Tradisi Maudu Lompoa di
Kabupaten Takalar, Sulawesi Selatan, adalah perayaan besar
Maulid Nabi Muhammad SAW yang masih dilestarikan oleh
masyarakat setempat, khususnya di Desa Cikoang, Kecamatan
Mangarabombang. Maudu Lompoa berasal dari kata "Maudu," yang
berarti Maulid, dan "Lompoa," yang berarti besar, sehingga
dapat diartikan sebagai perayaan Maulid Nabi Muhammad SAW yang
diadakan secara besar-besaran.
Tradisi ini berakar dari kedatangan Syekh Jalaluddin, seorang
ulama dari Aceh, ke Desa Cikoang pada tahun 1629 Masehi untuk
menyebarkan ajaran Islam. Syekh Jalaluddin yang pernah belajar
di Baghdad, membawa sembilan kitab, termasuk kitab Maulid
‘Aqidatul Anwal,’ yang mengajarkan dasar-dasar akidah dan
syariat Islam kepada masyarakat setempat yang saat itu masih
minim pengetahuan tentang Islam. Tiga hari sebelum wafatnya,
beliau memperkenalkan tradisi perayaan Maulid, yang kemudian
menjadi bagian integral dari kehidupan masyarakat Cikoang.
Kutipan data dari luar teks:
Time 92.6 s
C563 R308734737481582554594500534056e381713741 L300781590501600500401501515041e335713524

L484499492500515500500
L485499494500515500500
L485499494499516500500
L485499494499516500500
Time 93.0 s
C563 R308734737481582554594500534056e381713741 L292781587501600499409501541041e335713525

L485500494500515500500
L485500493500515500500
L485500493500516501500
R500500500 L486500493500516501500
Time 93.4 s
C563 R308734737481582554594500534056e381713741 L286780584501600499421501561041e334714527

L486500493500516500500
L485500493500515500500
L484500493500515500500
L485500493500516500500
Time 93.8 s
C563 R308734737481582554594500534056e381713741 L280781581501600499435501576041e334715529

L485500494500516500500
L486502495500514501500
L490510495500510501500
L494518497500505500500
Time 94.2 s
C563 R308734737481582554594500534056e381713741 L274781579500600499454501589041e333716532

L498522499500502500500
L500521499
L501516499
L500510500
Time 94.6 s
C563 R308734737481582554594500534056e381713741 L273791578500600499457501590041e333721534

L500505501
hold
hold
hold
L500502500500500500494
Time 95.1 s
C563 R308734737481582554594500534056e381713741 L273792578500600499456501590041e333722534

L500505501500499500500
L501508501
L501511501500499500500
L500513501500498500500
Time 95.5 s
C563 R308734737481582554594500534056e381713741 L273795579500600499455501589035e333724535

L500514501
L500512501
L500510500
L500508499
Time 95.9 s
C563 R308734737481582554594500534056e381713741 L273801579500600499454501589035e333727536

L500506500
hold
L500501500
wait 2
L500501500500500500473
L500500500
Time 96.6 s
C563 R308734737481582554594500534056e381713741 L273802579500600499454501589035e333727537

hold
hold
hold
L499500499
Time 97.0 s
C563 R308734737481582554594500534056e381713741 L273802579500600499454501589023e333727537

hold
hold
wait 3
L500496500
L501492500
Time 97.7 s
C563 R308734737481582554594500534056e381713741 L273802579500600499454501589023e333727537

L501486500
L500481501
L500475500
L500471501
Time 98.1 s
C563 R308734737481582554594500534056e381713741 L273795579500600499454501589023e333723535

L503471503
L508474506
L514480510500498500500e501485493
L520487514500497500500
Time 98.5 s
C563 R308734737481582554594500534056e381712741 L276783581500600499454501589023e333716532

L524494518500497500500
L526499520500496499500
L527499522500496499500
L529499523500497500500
Maudu Lompoa pertama kali dilaksanakan pada tahun 1963 di Masjid Nurul Ilmi, yang kini menjadi tempat bersejarah di Desa Cikoang. Tradisi ini tidak hanya menjadi perayaan keagamaan tetapi juga sarana untuk menjaga keselarasan dan keharmonisan dalam masyarakat melalui ritual dan kesucian rasa serta akhlak.
Maudu Lompoa
Setiap peringatan Maulid Nabi Muhammad SAW
Desa Cikoang, Kecamatan Mangarabombang, Kabupaten Takalar, Sulawesi Selatan
Maudu Lompoa adalah tradisi perayaan Maulid Nabi Muhammad SAW yang dilaksanakan secara besar-besaran oleh masyarakat Desa Cikoang, Kabupaten Takalar. Tradisi ini dimulai pada tahun 1963 dan memiliki tujuan untuk menjaga keselarasan dan keharmonisan hidup masyarakat.
Maudu Lompoa diawali dengan pembacaan kitab Maulid dan diikuti dengan berbagai ritual keagamaan yang menekankan pada kesucian rasa dan akhlak, sesuai ajaran Syekh Jalaluddin yang membawa tradisi ini ke Cikoang pada tahun 1629 Masehi.